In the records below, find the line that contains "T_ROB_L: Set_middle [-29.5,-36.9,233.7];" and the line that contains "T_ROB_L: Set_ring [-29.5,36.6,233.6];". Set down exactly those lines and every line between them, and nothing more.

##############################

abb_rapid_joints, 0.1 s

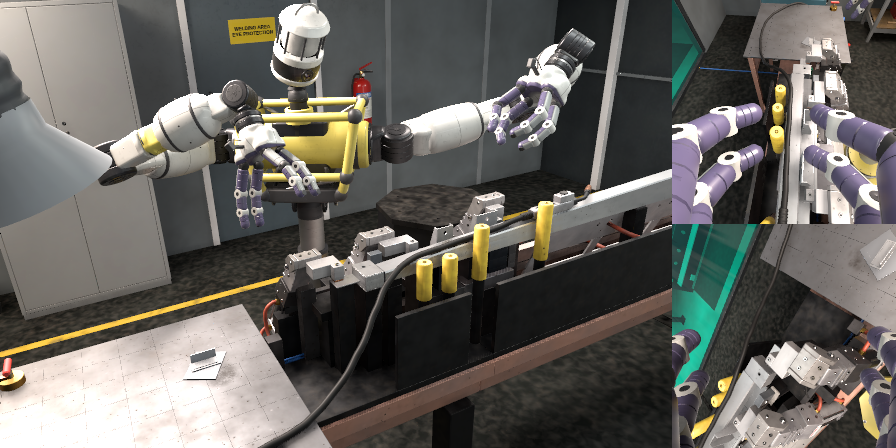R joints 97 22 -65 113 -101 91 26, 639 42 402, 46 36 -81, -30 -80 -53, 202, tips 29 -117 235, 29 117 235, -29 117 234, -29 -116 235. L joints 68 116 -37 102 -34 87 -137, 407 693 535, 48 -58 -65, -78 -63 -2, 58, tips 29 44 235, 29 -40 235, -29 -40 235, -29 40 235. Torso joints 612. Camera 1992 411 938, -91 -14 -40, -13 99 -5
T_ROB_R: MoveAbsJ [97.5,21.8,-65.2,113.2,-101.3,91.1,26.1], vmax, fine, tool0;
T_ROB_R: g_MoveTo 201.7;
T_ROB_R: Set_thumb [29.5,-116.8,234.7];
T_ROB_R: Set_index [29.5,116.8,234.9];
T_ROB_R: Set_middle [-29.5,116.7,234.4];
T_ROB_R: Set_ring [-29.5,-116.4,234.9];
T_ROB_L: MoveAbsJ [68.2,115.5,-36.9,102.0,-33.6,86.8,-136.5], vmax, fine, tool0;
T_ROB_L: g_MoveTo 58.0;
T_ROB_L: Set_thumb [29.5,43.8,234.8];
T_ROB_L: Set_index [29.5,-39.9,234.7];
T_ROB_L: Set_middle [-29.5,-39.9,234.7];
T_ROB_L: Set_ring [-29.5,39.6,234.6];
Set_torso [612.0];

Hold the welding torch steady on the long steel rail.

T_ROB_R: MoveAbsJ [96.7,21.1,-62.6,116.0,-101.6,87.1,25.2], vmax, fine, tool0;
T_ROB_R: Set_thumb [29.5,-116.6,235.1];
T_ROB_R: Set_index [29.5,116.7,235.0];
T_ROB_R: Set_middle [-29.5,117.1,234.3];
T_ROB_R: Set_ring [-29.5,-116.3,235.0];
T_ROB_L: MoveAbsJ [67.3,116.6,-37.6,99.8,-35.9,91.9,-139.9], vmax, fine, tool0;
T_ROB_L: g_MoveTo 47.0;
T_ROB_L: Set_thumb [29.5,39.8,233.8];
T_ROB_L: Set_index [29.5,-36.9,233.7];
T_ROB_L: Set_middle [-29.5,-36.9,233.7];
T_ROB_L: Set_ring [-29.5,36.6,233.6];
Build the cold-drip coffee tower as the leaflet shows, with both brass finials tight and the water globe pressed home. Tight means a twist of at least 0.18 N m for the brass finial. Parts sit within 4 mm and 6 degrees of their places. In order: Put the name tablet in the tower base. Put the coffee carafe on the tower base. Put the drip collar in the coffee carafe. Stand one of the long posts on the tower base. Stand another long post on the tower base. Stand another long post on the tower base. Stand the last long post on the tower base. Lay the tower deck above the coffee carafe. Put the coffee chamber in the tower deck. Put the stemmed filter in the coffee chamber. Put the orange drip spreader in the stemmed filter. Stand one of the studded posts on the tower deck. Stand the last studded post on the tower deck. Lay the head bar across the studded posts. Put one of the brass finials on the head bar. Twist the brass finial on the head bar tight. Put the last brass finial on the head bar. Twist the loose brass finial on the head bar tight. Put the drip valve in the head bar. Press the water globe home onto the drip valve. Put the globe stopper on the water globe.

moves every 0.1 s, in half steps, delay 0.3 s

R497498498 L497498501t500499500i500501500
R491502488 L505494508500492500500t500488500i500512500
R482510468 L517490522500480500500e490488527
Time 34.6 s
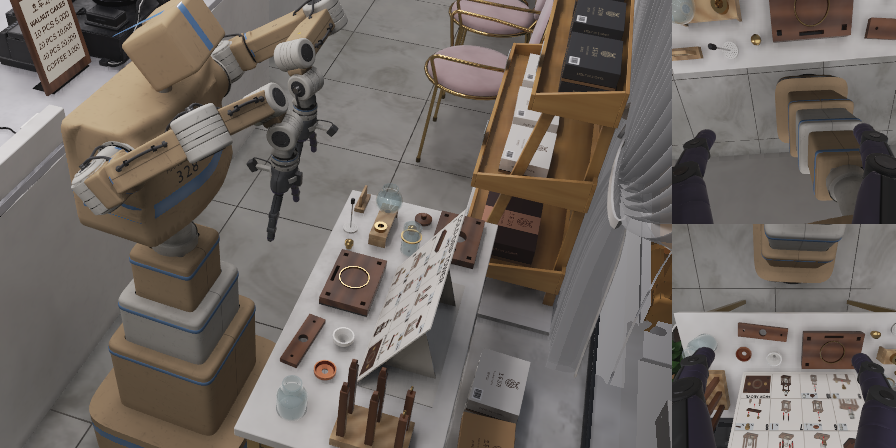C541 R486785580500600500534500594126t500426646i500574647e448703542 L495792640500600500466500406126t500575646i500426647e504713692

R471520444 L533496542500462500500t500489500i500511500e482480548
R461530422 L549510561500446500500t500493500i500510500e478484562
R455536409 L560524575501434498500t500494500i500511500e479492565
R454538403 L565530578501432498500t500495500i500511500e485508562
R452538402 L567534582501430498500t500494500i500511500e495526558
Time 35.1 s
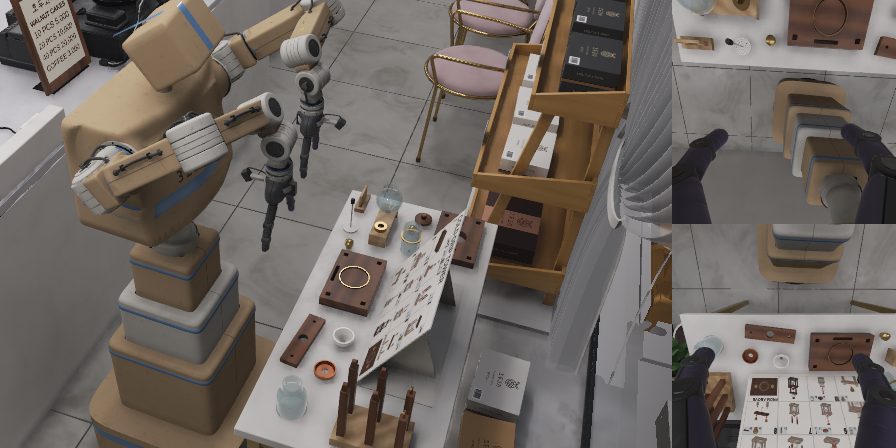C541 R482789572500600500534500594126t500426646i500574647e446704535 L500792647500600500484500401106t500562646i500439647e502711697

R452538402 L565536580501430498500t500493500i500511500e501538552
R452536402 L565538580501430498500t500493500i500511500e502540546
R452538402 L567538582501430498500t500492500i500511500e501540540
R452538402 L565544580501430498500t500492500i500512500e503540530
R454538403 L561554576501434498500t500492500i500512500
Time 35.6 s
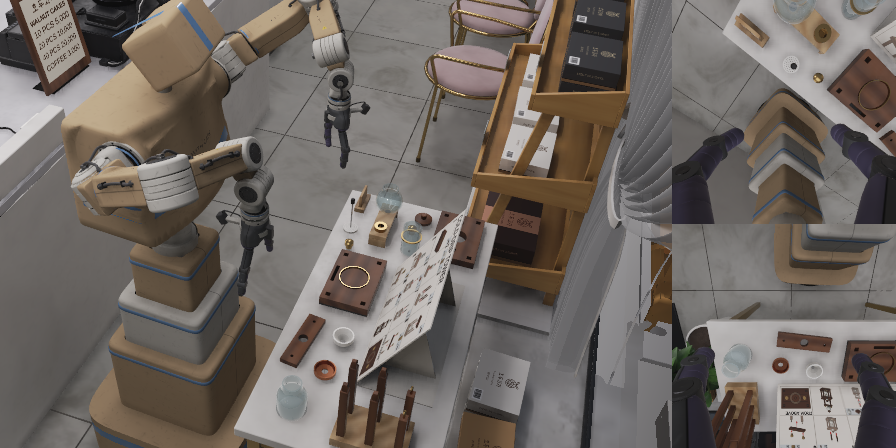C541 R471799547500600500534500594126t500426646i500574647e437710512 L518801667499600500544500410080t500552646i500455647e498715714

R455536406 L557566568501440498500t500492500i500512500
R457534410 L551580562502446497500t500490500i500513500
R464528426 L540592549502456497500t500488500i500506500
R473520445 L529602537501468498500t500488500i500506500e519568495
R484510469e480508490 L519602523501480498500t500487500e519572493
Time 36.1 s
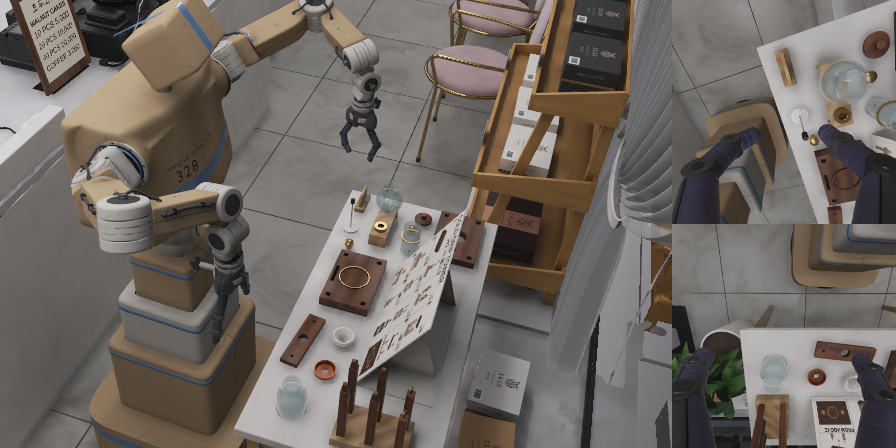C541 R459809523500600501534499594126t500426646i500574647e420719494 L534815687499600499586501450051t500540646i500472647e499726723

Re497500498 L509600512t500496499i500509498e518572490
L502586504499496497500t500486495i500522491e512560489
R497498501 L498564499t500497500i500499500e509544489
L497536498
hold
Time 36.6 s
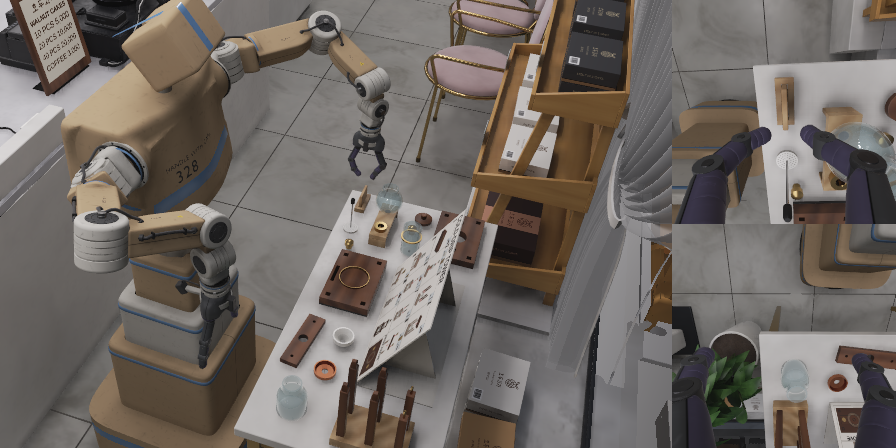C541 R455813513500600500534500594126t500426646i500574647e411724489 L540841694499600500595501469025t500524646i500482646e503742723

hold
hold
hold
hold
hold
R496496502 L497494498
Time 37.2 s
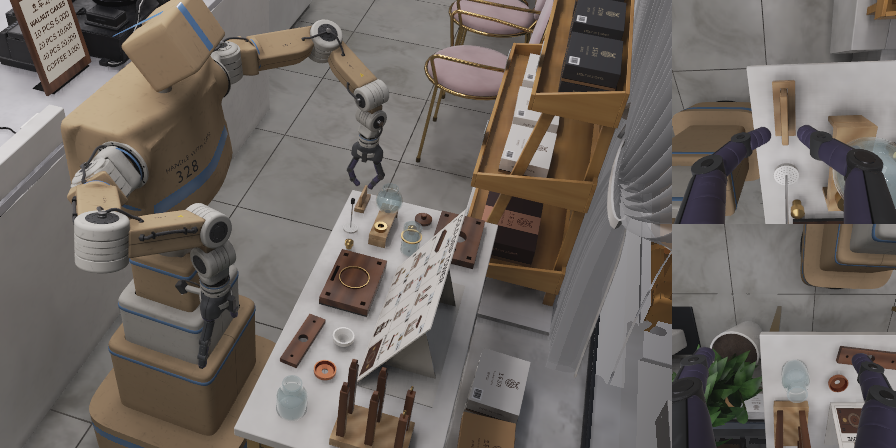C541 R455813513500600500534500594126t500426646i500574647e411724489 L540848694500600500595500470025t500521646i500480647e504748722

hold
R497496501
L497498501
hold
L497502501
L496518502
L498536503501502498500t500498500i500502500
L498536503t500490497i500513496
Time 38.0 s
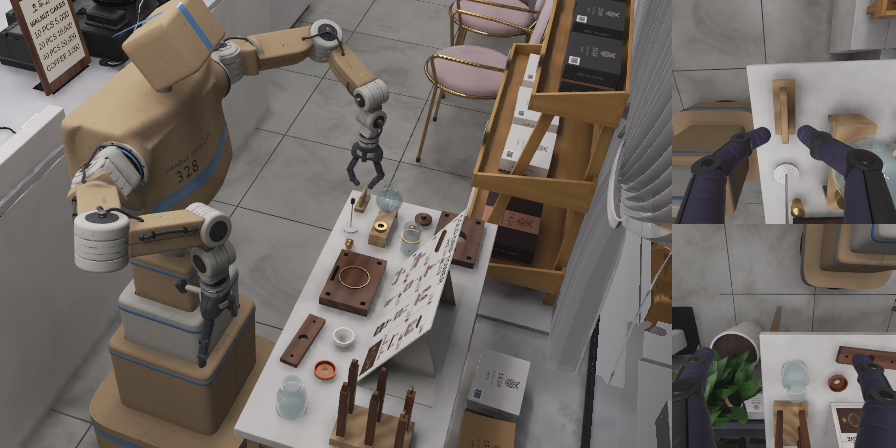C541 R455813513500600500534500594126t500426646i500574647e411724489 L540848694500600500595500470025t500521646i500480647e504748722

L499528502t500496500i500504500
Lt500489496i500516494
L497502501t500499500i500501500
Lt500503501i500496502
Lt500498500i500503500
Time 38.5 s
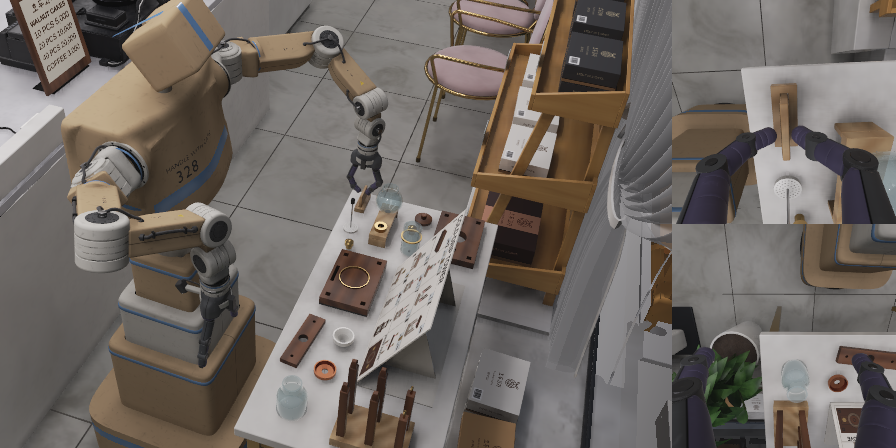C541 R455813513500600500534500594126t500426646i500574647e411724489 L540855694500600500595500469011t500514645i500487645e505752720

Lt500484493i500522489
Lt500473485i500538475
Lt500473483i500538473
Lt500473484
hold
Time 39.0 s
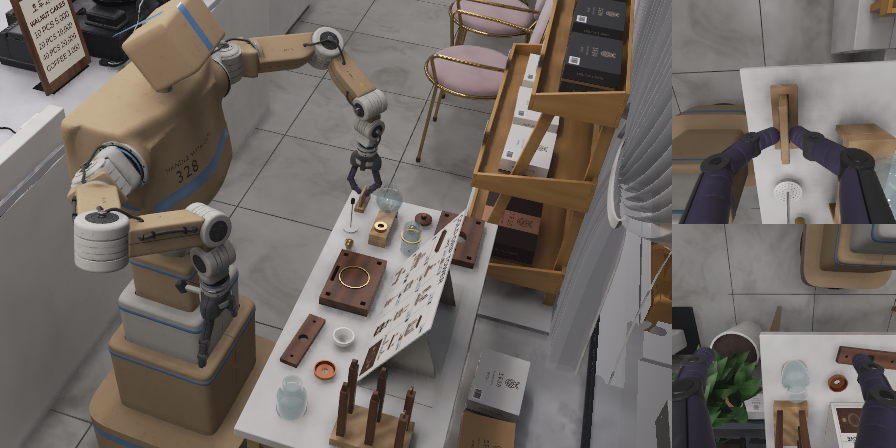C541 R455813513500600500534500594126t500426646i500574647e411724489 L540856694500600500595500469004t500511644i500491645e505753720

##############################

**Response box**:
T_ROB_L: Set_middle [-29.5,-36.9,233.7];
T_ROB_L: Set_ring [-29.5,36.6,233.6];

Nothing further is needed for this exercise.